Pour Gaétan Desroches, qui a œuvré pendant 42 ans chez Sollio Groupe Coopératif, l’année 2025 marque une double intronisation étant donné qu’il sera également admis au Temple canadien de la renommée agricole. La distinction québécoise revêt toutefois une signification particulière. « Être intronisé ici aux côtés de pionniers du mouvement coopératif, de gens qui m’ont influencé, c’est un grand honneur », a lancé d’entrée de jeu M. Desroches dans son discours de remerciement, en citant une demi-douzaine de personnes précédemment intronisées. « J’ai travaillé avec eux, mais jamais je n’aurais pensé me retrouver sur le même tableau d’honneur que ces grands hommes. »
Celui qui a pris sa retraite en 2021 a vu, au cours de son passage à la direction de la coopérative, le chiffre d’affaires passer de 5,4 à 8,2 G$. C’est avec humilité qu’il a adressé ce message aux futures générations de producteurs et de productrices : « Je veux saluer les générations montantes. À celles et ceux qui reprennent le flambeau, j’aimerais leur rappeler qu’ils ont une mission noble. Nourrir les gens, ce n’est pas un métier comme les autres; c’est un engagement, un acte de solidarité, une immense fierté. C’est une responsabilité unique, mais aussi un grand privilège. »
De comptable à producteur
Malgré un parcours atypique, d’abord dans le monde de la comptabilité, puis en administration publique, notamment à titre de directeur adjoint de la police de Montréal, Gérard Trudeau a connu une carrière florissante en agriculture, notamment dans le domaine maraîcher.
« J’ai grandi dans une ferme laitière jusqu’à l’âge de 18 ans », rappelle le fondateur de l’entreprise Les fines herbes de chez nous, pionnière dans la production commerciale de fines herbes et de légumes asiatiques. « Dans ma famille, je suis la continuité agricole, même si j’avais choisi d’étudier pour devenir comptable agréé. Mon grand-père me disait que j’étais le premier à rompre avec la tradition familiale. Heureusement, il s’est trompé. Aujourd’hui, ses paroles résonnent encore en moi. Elles me rappellent à quel point l’agriculture n’est pas seulement une profession, mais bien une vocation. »
Cette vocation a poussé M. Trudeau à populariser l’utilisation de fines herbes et de légumes asiatiques au Québec, mais également en République dominicaine et au Mexique, pays où l’entreprise a également des fermes. D’ailleurs, fait surprenant, le nouvel intronisé souligne que 95 % de la production en République dominicaine est destinée au marché local de ce pays antillais.
Une « critique » de l’intérieur
Chaque intronisé était accompagné d’amis, de collègues et de proches pour le banquet, mais les plus nombreux étaient sans contredit le groupe accompagnant Jean-Guy Vincent, le dernier à se présenter sur la scène.
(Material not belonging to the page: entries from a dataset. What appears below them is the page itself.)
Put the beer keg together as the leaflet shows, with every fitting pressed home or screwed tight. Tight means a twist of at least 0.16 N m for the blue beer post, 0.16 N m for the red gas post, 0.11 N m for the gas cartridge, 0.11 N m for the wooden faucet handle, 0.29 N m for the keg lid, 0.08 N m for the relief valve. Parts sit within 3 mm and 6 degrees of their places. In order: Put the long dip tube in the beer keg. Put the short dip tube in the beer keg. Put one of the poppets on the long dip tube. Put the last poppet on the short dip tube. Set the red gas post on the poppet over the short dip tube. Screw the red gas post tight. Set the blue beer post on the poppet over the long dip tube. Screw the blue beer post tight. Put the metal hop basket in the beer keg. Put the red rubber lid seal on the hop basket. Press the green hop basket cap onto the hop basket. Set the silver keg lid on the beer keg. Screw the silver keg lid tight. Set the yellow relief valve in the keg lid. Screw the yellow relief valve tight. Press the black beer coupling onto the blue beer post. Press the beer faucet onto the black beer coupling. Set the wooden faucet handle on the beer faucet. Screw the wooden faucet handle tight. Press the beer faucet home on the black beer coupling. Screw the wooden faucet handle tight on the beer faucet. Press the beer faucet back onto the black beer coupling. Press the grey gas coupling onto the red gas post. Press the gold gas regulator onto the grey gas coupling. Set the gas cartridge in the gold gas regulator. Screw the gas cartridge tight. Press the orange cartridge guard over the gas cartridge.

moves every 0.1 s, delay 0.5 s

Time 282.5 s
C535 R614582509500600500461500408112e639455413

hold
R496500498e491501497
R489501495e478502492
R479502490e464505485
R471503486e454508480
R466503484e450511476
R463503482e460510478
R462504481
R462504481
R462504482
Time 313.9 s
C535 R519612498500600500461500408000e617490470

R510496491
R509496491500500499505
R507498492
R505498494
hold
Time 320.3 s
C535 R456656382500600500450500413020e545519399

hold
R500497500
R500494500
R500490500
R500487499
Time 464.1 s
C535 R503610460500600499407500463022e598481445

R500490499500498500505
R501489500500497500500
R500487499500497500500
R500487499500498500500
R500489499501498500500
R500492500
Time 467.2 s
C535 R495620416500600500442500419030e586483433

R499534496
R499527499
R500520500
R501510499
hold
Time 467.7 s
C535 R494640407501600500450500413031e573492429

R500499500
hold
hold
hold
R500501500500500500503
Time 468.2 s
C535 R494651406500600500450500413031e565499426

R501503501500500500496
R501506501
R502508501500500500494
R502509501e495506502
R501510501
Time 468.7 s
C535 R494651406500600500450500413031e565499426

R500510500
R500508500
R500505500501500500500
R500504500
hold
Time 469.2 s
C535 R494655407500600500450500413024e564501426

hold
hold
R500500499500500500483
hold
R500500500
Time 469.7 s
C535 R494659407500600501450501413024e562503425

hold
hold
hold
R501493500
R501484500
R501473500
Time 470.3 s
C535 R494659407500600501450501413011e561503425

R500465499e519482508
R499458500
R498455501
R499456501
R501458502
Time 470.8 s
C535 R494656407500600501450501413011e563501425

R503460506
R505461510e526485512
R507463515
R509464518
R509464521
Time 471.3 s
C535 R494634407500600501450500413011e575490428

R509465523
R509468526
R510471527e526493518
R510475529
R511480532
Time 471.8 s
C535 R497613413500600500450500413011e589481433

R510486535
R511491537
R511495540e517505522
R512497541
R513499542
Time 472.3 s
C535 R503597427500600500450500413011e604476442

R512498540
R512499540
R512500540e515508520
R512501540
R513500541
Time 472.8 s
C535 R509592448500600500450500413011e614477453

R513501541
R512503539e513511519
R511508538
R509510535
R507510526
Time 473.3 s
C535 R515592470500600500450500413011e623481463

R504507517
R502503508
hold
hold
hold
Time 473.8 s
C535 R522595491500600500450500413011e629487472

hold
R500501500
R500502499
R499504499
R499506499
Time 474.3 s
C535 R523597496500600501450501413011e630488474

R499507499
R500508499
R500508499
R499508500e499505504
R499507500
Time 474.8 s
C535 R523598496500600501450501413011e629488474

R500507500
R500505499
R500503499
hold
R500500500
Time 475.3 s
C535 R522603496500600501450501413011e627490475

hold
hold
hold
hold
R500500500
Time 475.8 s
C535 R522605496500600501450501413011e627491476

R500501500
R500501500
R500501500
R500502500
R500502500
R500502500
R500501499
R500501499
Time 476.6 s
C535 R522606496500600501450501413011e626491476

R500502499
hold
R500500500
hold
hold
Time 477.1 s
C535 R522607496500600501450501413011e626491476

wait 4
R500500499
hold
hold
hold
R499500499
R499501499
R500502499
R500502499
C’est avec le trémolo dans la voix que M. Vincent a tenu à partager cet honneur avec sa femme, Lise.
« Quand on s’implique comme je l’ai fait, ça prend toujours quelqu’un qui garde le fort », a lancé le producteur porcin de Sainte-Séraphine, dans le Centre-du-Québec, surtout connu pour son implication au sein des Producteurs de porcs du Québec. « Mon épouse, dès 1988, a acheté sa propre ferme, a bien connu les défis de la production porcine et a été une bonne critique. »
Il a également tenu à remercier ses parents, qui ont été une véritable bougie d’allumage pour son engagement syndical. « Mon implication auprès des producteurs, je la dois à mes parents. Mon père m’a incité vers l’aspect politique. Il savait que c’était une bonne façon d’améliorer les choses et de créer des réseaux », souligne M. Vincent.
Il faut rappeler que c’est lorsqu’il était à la tête de la Fédération des producteurs de porcs du Centre-du-Québec que Jean-Guy Vincent a organisé le fameux blocage de l’autoroute 20 avec des porcs, en septembre 1998. C’est également lui qui a piloté la négociation d’une convention historique qui a permis aux éleveurs d’obtenir un prix basé sur le marché américain, des garanties d’abattage et une meilleure équité.
Les portraits dévoilés au cours de la soirée seront installés aux côtés de ceux des 112 autres intronisés dans le bâtiment La Coop sur le site de la Société d’agriculture de Saint-Hyacinthe.